Однажды, когда я был еще совсем маленьким, мы собирали землянику в Черных Садах, и, в ходе какой-то игры я погнался за Эдвардом. Он добежал до сарая, и, когда я уже было настиг его, вдруг резко захлопнул дверь, прищемив мне руку. Я захныкал от боли, земляника высыпалась из бордовых пальцев, Эдвард, весь бледный от страха, отдал меня Хорхе, и тот отнес в лазарет, где перевязали руку и запретили работать несколько недель. С тех пор приор избегал меня, то ли по приказу аббата, то ли из чувства вины. Он редко ко мне обращался, редко смотрел на меня своими глубоко посаженными карими глазами, сторонился нас с Хорхе в монастырском огороде, отсаживался в трапезной и в скриптории.

И вот Эд стал моим проводником в мир земных забот. Прогуливаясь вдоль торговых рядов, мы во все глаза таращились на великое разнообразие товаров: тут были и орудия труда – колуны, буравы, серпы, и шкуры с кожами, и сафьяновые изделия, и ткани на любой вкус, от полушерстяного грубого тиртена до роскошного тонкого сукна. Еще здесь торговали мебелью, продуктами и скотом.

Спустившись к рынку, приор оставил меня смотреть ярмарочное выступление тюрлепенов – злых шутников, которые не очень-то смешили, и велел никуда не ходить, а сам отправился на закупку. Вот и сейчас он попытался от меня избавиться как обычно. Прошло около часа, я неотрывно следил за солнечными часами на башенной стене. Эдвард вернулся, весело напевая, и подарил мне игрушечную свистульку-куропатку из терракоты.

С тех пор мы ходили вниз каждую неделю и все неизменно повторялось.

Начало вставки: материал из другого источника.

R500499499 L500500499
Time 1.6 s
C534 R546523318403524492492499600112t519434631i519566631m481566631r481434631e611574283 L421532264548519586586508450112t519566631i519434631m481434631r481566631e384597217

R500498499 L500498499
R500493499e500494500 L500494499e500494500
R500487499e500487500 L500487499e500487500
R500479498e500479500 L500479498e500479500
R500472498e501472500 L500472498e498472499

В конечном итоге стало ужасно любопытно, куда же удаляется приор. Следуя за ним на безопасном расстоянии по узким грязным улочкам, вдоль забавных покосившихся домов на деревянном каркасе, заполненным чем-то наподобие кирпича, увидел, как мой наставник скрылся в полуразваленной пристройке к какому-то совсем обветшалому жилищу с закрытыми ставнями.

Я поинтересовался у проходившего мимо мужика, что это за здание. Тот смерил меня подозрительным взглядом.

– Бордель, брат. Не положено тебе, да и рановато еще…

Но я, получив ответ на главный вопрос и стараясь точно запомнить незнакомое слово, уже торопился обратно на площадь, чтобы Эдвард ненароком не заметил моего отсутствия.

– Что такое бордель? – спросил я после этого отца-настоятеля.

Больше в Грабен не спускались ни я, ни приор.

Мне шел десятый или одиннадцатый год, когда Хорхе вызвали по делам в другой город. Собираясь в долгую дорогу, он никак не мог отделаться от меня, цепляющегося за полы его черной рясы и умоляющего взять с собой. Наконец, Хорхе сдался. Он усадил меня в повозку и мы вдвоем отправились в Шартр.